The Manchester Collective, Lakeside, Nottingham, 5*****: by William Ruff

Nottingham

 

The Manchester Collective

 

November 21 2019

 

Lakeside, Nottingham

 

5*****

 

Review: William Ruff

@ReviewsGate

 

An innovative programme which quickened the pulse and refreshed the spirit.

 

The Manchester Collective clearly like to live dangerously.  At Lakeside on Thursday they performed the musical equivalent of a high-wire act without a safety net.  The results were thrilling.

Their spokesman sounded remarkably calm as he confessed that the group of twelve string players had never actually played through the whole of the first half of their programme before.  So if it all sounded edgy (and it sure did) we can be grateful that they didn’t rehearse it to death.

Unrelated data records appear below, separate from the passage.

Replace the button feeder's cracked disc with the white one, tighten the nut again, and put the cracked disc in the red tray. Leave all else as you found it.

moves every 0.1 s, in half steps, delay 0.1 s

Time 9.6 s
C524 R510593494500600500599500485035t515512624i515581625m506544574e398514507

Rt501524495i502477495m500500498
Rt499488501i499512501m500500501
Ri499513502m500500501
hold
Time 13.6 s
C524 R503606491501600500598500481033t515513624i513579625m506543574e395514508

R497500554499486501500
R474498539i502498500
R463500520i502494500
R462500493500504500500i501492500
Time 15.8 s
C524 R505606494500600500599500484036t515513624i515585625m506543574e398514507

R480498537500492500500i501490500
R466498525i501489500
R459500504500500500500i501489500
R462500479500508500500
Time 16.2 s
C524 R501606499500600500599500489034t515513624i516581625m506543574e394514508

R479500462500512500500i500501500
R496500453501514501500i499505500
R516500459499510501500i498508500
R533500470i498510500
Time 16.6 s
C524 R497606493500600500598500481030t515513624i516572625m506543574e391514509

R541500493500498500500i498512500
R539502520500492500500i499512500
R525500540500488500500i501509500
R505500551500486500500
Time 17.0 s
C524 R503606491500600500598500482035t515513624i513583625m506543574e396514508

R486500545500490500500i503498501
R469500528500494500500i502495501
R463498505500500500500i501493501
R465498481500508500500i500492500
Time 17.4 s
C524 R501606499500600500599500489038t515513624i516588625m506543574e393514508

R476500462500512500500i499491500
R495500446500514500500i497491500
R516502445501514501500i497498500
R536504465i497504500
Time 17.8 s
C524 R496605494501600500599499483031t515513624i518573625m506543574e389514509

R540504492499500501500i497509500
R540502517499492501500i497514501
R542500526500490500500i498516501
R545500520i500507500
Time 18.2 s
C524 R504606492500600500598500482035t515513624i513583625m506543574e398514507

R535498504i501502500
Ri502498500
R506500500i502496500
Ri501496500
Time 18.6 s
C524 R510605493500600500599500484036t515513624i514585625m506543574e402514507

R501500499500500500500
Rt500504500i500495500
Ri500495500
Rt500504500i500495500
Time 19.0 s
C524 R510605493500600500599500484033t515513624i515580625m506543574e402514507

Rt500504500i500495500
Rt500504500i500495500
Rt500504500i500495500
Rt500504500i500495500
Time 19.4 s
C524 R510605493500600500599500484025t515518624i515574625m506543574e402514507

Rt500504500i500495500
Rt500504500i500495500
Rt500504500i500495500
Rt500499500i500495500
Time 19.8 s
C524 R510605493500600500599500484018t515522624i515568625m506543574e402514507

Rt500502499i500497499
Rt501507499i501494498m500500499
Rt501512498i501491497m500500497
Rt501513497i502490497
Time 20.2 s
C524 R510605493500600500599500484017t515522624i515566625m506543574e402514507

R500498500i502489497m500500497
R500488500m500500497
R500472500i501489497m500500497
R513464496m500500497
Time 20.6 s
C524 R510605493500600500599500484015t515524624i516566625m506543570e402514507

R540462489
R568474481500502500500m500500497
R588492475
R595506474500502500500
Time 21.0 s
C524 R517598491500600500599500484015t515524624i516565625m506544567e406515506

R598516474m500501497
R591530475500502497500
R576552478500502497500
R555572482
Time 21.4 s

And the idea behind it all sounded outrageous.  Surely playing the outer movements of Vivaldi’s Summer and Winter concertos separated by sections from Ligeti’s rollercoaster Métamorphoses Nocturnes (with its nearly unplayable tempi, dynamics and techniques) was going to result in a car crash?  Well, the fact that it nearly did (but very definitely didn’t) was a major part of the fun. The extreme modernism of Ligeti was contagious and infected their playing of Vivaldi as bows bit into strings with such wild exhilaration that you could see the rosin flying.

In the second half the format was more conservative: two works played one after the other.  However, the fact that The Manchester Collective had commissioned exciting young composer Edmund Finnis to write a new work for them ensured that the audience still had to expect the unexpected.  The Centre is Everywhere creates an extraordinary sound world in which notes seem to glow and pulsate, creating magical, translucent effects.  It ingeniously explores the instruments’ whole range of sound - not only musical notes but the space around them - in ways which are almost tactile.

And this led to the final piece: Richard Strauss’s Metamorphosen, a piece which its composer wrote as an elegy for the treasures of German culture destroyed by Nazi evil.  The Manchester Collective responded eloquently not only to its profound grief but also to its ecstatic heights.  Whether creating an atmosphere of tentative beauty or when playing at their most full-blooded their playing here and throughout their innovative programme had a rapturous quality which quickened the pulse and refreshed the spirit.